- Tapsia Location in West Bengal, India Tapsia Tapsia (India)
- Coordinates: 22°15′40.5″N 86°54′53.6″E﻿ / ﻿22.261250°N 86.914889°E
- Country: India
- State: West Bengal
- District: Jhargram

Population (2011)
- • Total: 1,779

Languages
- • Official: Bengali, Santali, English
- Time zone: UTC+5:30 (IST)
- PIN: 721517 (Tapsia)
- Telephone/STD code: 03221
- Lok Sabha constituency: Jhargram
- Vidhan Sabha constituency: Gopiballavpur
- Website: jhargram.gov.in

= Tapsia =

Tapsia (also spelled Tapsiya) is a village in the Gopiballavpur II CD block in the Jhargram subdivision of the Jhargram district in the state of West Bengal, India.

==Geography==

===Location===
Tapsia is located at .

===Area overview===
Jhargram subdivision, the only one in Jhargram district, shown in the map alongside, is composed of hills, mounds and rolling lands. It is rather succinctly described in the District Human Development Report, 2011 (at that time it was part of Paschim Medinipur district), “The western boundary is more broken and picturesque, for the lower ranges of the Chhotanagpur Hills line the horizon, the jungle assumes the character of forest, and large trees begin to predominate. The soil, however, is lateritic, a considerable area is unproductive, almost uninhabited, especially in the extreme north-west where there are several hills over 1000 feet in height. The remainder of the country is an almost level plain broken only by the sand hills.” 3.48% of the population lives in urban areas and 96.52% lives in the rural areas. 20.11% of the total population belonged to scheduled castes and 29.37% belonged to scheduled tribes.

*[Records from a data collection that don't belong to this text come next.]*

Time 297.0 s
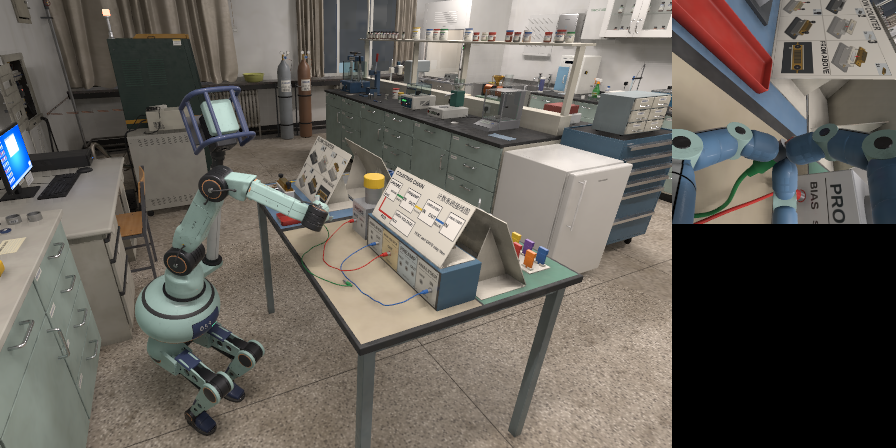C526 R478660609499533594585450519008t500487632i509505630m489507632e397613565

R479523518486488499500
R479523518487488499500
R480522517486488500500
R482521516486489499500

Note: The map alongside presents some of the notable locations in the subdivision. All places marked in the map are linked in the larger full screen map.

==Demographics==
According to the 2011 Census of India, Tapsia had a total population of 1,779 of which 903 (51%) were males and 876 (49%) were females. Population in the age range 0-6 years was 203. The total number of literate persons in Tapsia was 1,161 (65.26% of the population over 6 years).

==Transport==
State Highway 9 running from Durgapur (in Bardhaman district) to Nayagram (in Paschim Medinipur) passes through Tapsia and Gopiballavpur.

==Education==
Tapsia Vidyasagar Sikshayatan is a coeducational high school at Tapsia.

==Healthcare==
Tapsia Rural Hospital, with 30 beds at Tapsia, is a major government medical facility in the Gopiballavpur II CD block.